The Hohmann transfer is the half-ellipse joining perigee at the departure radius to apogee at the arrival radius. The model calls lambert_solve with tof set to half the transfer ellipse's period and supplies both circular-tangent velocities so the response's dv field carries the two-impulse total directly.

// tools/call → lambert_solve
{
  "r1": [6628.137, 0.0, 0.0],
  "r2": [-42163.999..., 0.073..., 0.0],     // 179.999° offset dodges Lambert's strictly-collinear branch
  "tof": 19035.51,
  "mu": "earth",
  "depart_velocity": [0.0, 7.755, 0.0],
  "arrive_velocity": [-0.000005, -3.075, 0.0]
}

Response carries dv ≈ 3.91 km/s plus the transfer arc's semi-major axis (a = 24396 km) and eccentricity (e ≈ 0.73) — the textbook Hohmann values.

Worked example: Hohmann LEO → GEO — full transcript with the geometric setup and the collinear-degeneracy workaround explained, plus a reproducible script asserting the Δv lands within ± 0.01 km/s of the textbook ≈ 3.912 km/s.

Time-scale conversions for log analysis

You: Convert these telemetry timestamps from GPS to UTC and TDB: 2026-05-23T12:00:00Z, 2026-05-23T12:00:01Z.

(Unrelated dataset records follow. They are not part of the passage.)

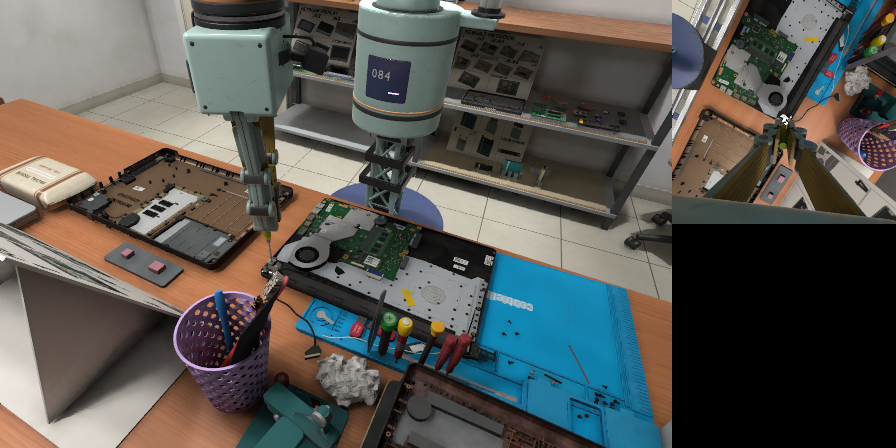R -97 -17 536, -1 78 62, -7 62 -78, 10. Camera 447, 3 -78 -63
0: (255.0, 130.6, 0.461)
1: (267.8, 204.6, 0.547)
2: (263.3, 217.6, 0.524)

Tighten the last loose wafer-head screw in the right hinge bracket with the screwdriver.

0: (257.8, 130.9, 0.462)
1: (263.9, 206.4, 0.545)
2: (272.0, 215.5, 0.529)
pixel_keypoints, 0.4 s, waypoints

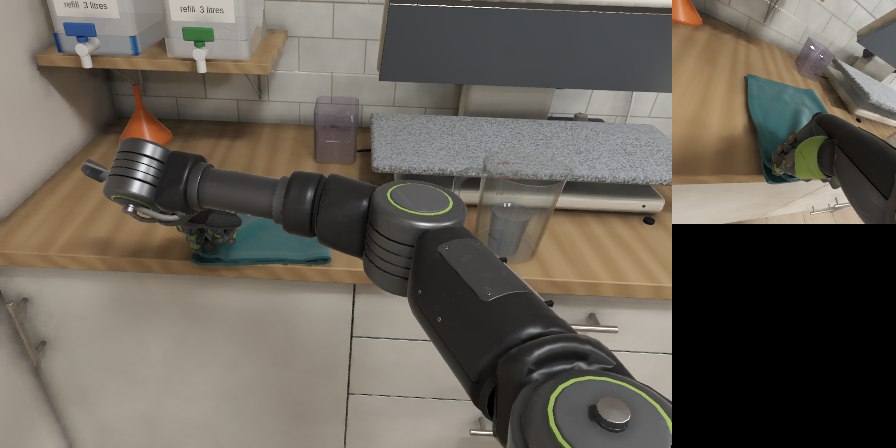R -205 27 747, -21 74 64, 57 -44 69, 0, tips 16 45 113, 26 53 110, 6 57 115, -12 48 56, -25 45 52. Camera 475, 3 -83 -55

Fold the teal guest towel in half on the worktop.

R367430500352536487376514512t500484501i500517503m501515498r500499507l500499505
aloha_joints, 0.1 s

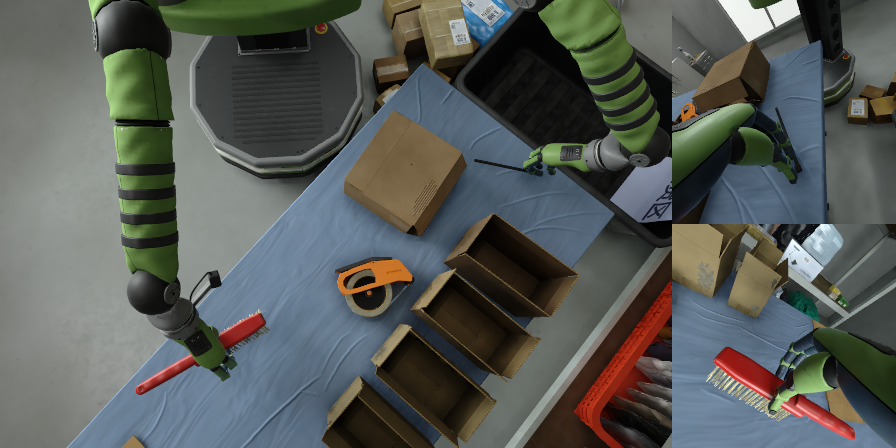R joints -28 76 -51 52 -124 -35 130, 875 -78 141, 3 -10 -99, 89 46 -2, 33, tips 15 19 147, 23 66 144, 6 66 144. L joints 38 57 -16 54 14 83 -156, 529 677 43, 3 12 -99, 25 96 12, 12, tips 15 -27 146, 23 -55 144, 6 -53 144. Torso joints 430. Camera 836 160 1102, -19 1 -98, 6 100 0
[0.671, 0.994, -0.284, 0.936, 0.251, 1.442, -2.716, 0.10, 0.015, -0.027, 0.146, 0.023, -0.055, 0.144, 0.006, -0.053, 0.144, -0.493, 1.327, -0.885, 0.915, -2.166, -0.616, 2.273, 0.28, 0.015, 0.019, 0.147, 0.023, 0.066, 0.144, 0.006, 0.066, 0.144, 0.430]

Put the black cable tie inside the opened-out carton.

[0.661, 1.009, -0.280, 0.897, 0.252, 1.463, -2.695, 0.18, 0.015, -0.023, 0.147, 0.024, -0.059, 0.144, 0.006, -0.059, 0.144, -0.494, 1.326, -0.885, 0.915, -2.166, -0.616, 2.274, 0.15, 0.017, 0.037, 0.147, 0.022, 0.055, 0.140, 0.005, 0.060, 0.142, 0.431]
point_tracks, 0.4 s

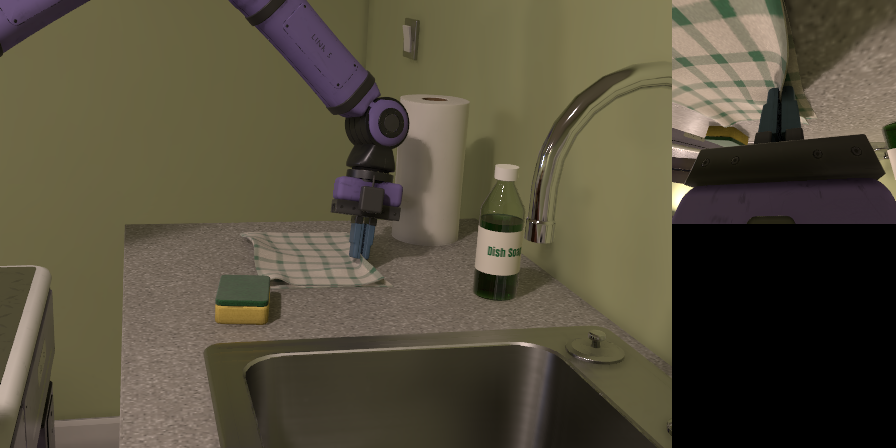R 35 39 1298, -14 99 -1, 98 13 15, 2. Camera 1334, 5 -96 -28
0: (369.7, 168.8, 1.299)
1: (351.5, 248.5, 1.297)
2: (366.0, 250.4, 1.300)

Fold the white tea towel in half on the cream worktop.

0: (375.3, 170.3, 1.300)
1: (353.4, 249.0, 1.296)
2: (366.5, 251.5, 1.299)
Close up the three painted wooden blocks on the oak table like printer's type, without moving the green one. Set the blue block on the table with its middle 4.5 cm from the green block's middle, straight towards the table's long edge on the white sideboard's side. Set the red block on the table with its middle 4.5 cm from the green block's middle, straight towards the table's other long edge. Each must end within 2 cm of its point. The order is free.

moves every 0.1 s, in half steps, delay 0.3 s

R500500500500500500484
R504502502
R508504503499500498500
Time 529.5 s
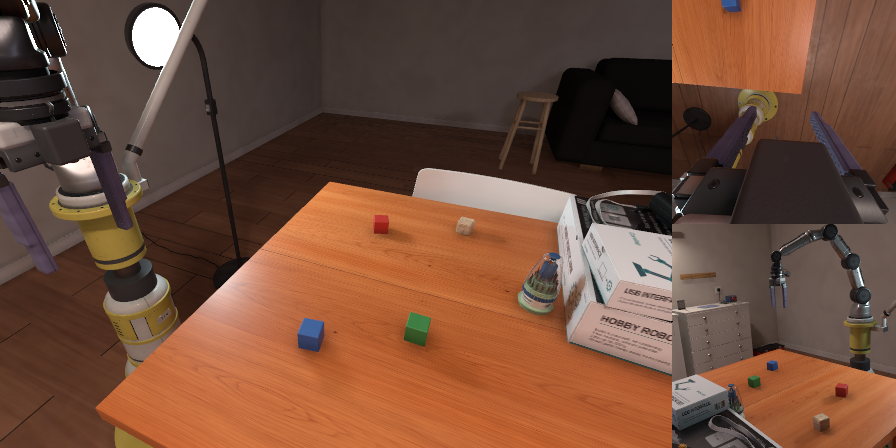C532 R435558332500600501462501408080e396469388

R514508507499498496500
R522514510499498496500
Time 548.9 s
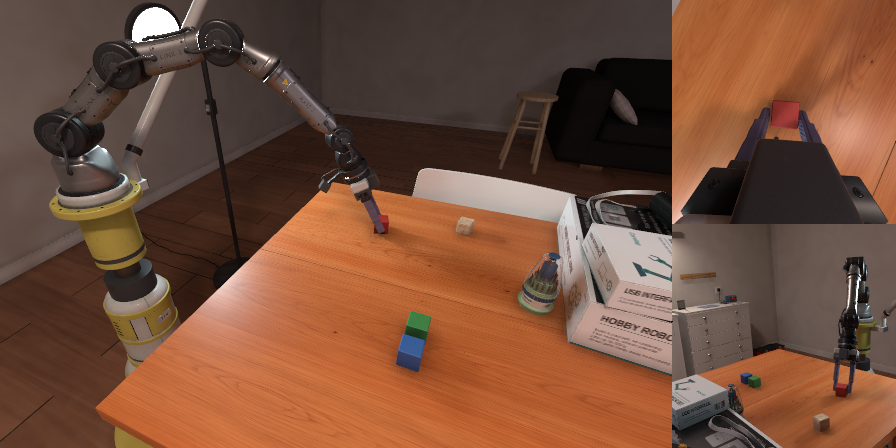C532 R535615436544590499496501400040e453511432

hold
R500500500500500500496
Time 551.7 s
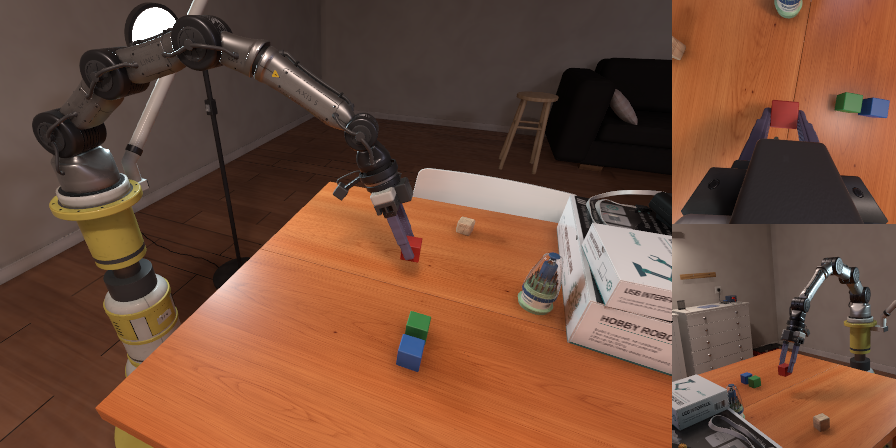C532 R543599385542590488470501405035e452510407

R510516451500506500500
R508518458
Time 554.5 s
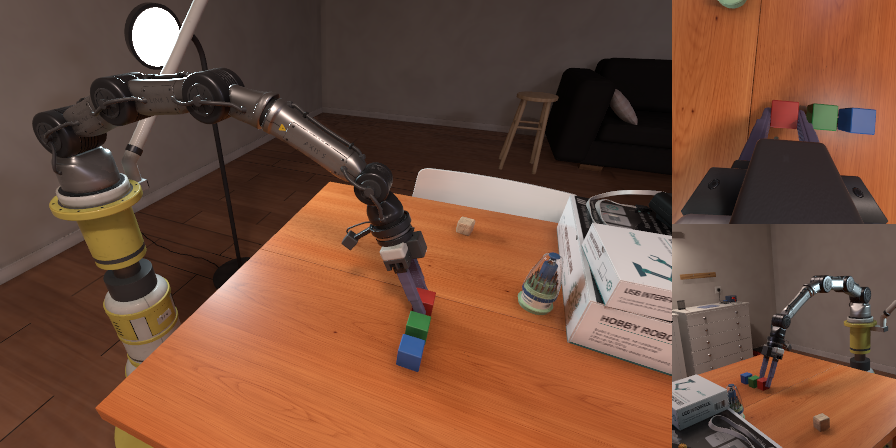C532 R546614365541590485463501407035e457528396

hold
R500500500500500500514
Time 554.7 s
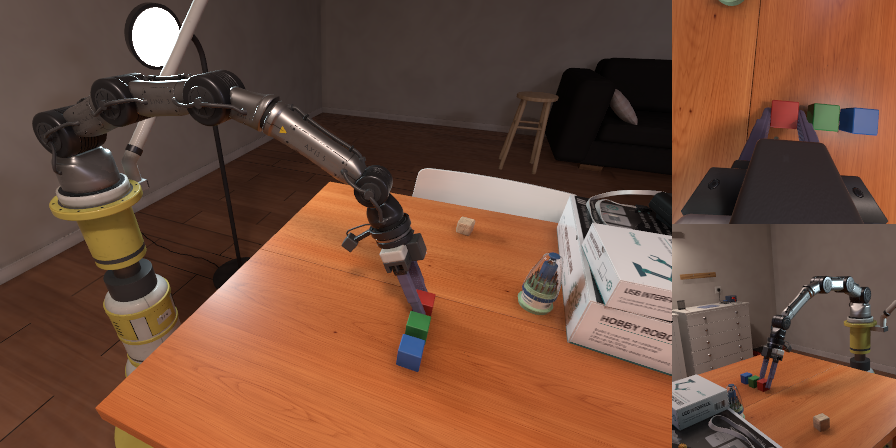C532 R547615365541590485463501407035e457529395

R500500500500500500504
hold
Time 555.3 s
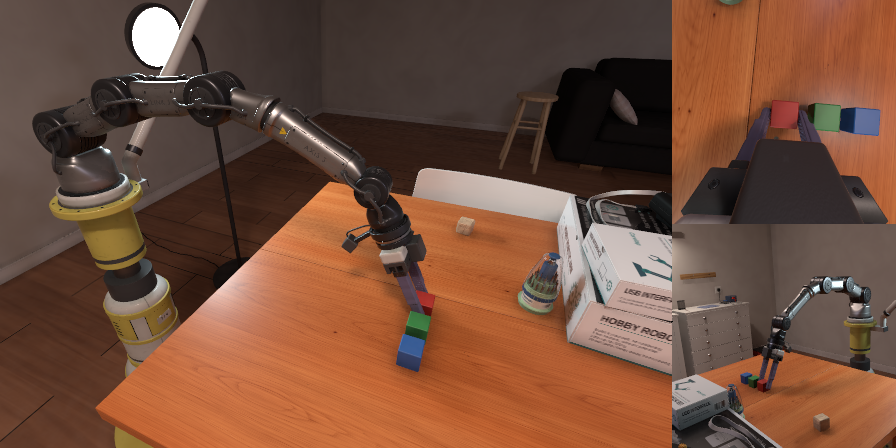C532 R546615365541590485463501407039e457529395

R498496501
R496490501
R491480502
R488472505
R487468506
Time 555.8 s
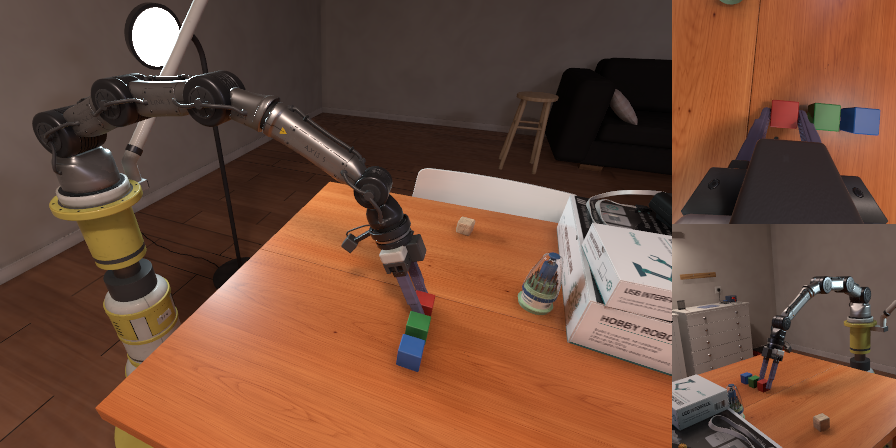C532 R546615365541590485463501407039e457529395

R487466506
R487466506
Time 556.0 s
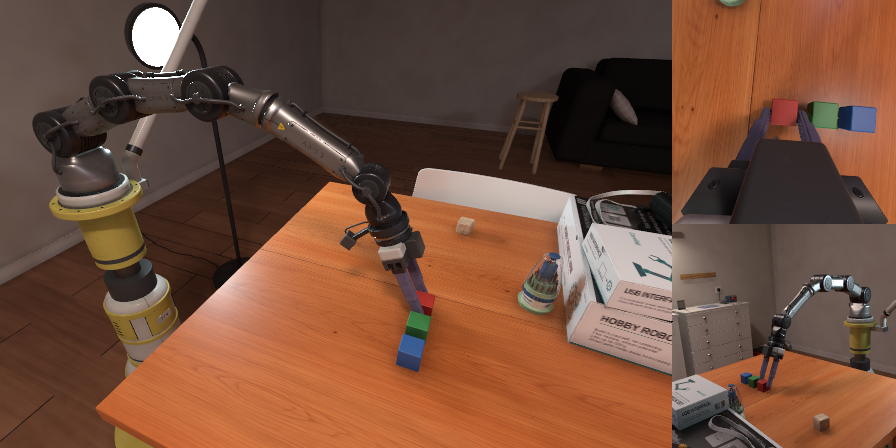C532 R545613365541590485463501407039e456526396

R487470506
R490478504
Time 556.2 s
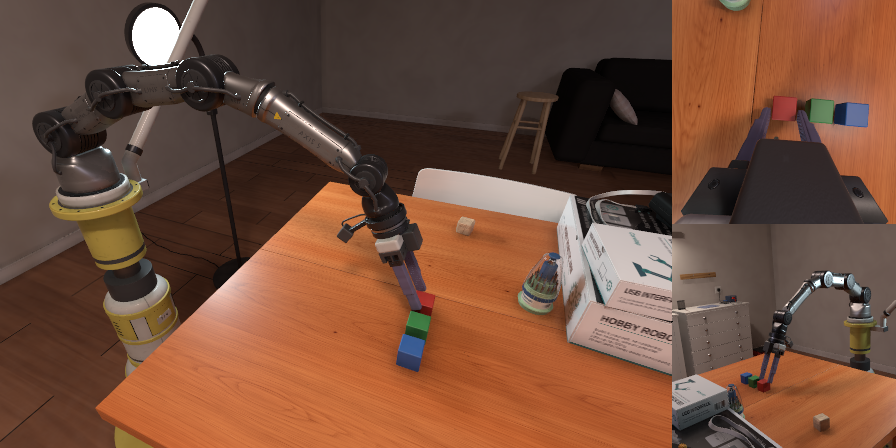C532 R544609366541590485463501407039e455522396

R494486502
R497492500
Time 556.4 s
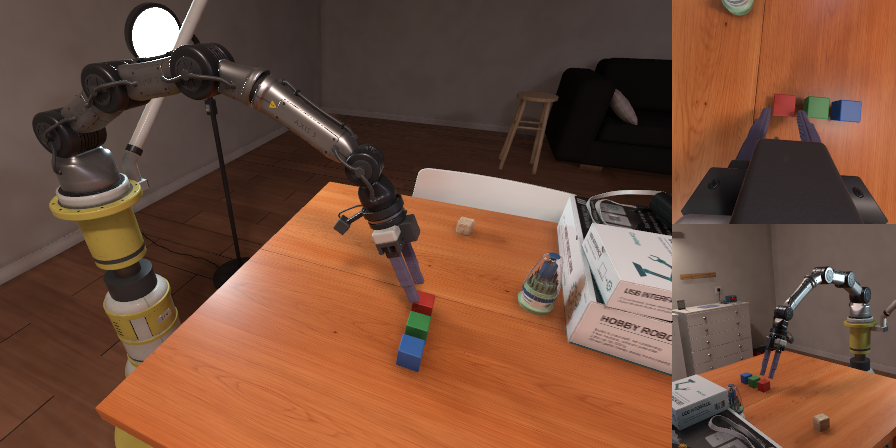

The model calls time_convert twice (or in a single multi-target call if the prompt permits), once for each target scale. The tool wraps astropy.time so leap-second handling, UT1-UTC corrections (sourced from the cached IERS Bulletin A), and the TDB ↔ TT relativistic offset are all correct.

The same tool handles ISO / JD / MJD / seconds-since-J2000 / Unix-time representations on either side via the in_format / out_format arguments. See time_convert for the full scale and format lists; the time-scale Python type is astrodynamics_mcp.schemas.base.TimeScale.